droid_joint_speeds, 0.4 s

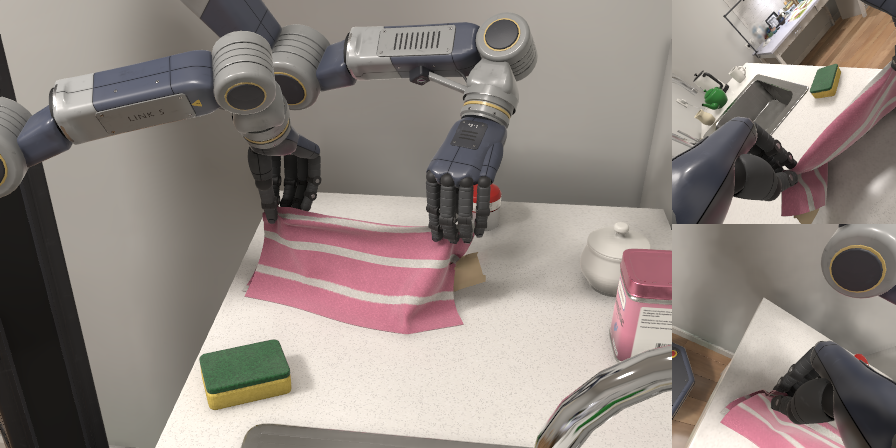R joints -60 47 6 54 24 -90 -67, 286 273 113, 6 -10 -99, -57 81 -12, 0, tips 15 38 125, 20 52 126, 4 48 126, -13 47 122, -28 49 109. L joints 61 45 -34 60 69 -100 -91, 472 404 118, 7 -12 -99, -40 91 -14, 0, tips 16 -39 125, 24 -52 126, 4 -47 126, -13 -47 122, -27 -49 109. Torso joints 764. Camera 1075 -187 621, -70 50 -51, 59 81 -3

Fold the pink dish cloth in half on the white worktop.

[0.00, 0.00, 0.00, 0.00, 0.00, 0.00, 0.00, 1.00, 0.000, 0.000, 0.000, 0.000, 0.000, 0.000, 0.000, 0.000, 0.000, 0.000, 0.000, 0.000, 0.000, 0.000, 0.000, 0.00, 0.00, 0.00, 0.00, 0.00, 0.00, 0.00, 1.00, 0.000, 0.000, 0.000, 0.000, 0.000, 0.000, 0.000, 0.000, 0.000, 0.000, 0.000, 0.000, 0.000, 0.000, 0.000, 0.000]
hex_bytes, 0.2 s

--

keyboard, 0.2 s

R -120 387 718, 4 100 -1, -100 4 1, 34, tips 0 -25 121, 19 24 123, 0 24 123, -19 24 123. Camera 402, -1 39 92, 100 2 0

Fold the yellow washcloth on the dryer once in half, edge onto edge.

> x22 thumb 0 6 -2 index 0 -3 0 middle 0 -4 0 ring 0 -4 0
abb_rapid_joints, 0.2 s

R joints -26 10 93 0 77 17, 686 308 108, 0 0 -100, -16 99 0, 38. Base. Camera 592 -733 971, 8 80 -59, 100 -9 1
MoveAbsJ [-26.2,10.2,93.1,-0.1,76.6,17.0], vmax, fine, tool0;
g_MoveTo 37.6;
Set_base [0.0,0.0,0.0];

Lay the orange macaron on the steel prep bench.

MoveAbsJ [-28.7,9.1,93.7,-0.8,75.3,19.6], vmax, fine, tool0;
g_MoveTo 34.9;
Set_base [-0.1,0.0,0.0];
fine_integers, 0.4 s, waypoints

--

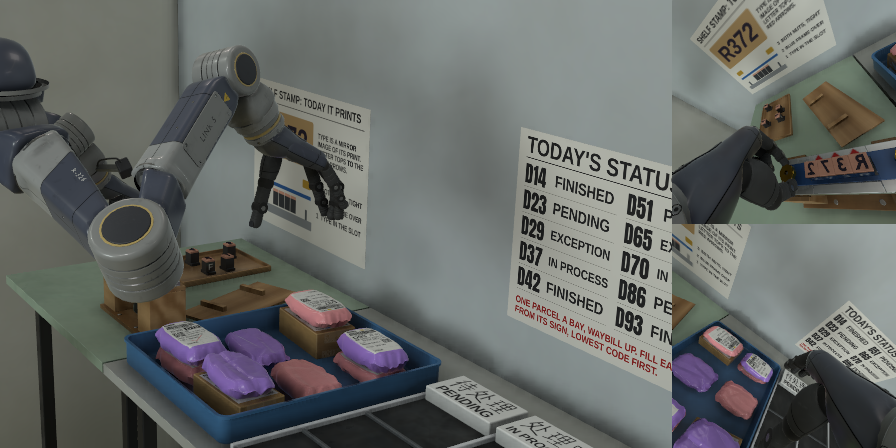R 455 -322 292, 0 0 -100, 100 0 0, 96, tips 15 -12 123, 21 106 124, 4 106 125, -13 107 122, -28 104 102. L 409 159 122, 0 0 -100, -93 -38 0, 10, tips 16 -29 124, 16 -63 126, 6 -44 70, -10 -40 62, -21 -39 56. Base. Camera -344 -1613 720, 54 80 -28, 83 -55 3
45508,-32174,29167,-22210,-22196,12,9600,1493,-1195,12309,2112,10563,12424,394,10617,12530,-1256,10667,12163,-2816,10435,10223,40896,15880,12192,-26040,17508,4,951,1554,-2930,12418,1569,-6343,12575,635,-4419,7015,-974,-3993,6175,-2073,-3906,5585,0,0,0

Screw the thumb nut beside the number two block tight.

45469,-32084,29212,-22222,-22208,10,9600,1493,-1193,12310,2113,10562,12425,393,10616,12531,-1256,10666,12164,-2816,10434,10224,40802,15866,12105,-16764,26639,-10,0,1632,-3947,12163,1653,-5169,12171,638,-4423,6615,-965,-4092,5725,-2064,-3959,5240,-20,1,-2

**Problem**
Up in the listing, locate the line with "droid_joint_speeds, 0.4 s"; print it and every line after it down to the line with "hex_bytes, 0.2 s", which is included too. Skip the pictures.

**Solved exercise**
droid_joint_speeds, 0.4 s

R joints -60 47 6 54 24 -90 -67, 286 273 113, 6 -10 -99, -57 81 -12, 0, tips 15 38 125, 20 52 126, 4 48 126, -13 47 122, -28 49 109. L joints 61 45 -34 60 69 -100 -91, 472 404 118, 7 -12 -99, -40 91 -14, 0, tips 16 -39 125, 24 -52 126, 4 -47 126, -13 -47 122, -27 -49 109. Torso joints 764. Camera 1075 -187 621, -70 50 -51, 59 81 -3

Fold the pink dish cloth in half on the white worktop.

[0.00, 0.00, 0.00, 0.00, 0.00, 0.00, 0.00, 1.00, 0.000, 0.000, 0.000, 0.000, 0.000, 0.000, 0.000, 0.000, 0.000, 0.000, 0.000, 0.000, 0.000, 0.000, 0.000, 0.00, 0.00, 0.00, 0.00, 0.00, 0.00, 0.00, 1.00, 0.000, 0.000, 0.000, 0.000, 0.000, 0.000, 0.000, 0.000, 0.000, 0.000, 0.000, 0.000, 0.000, 0.000, 0.000, 0.000]
hex_bytes, 0.2 s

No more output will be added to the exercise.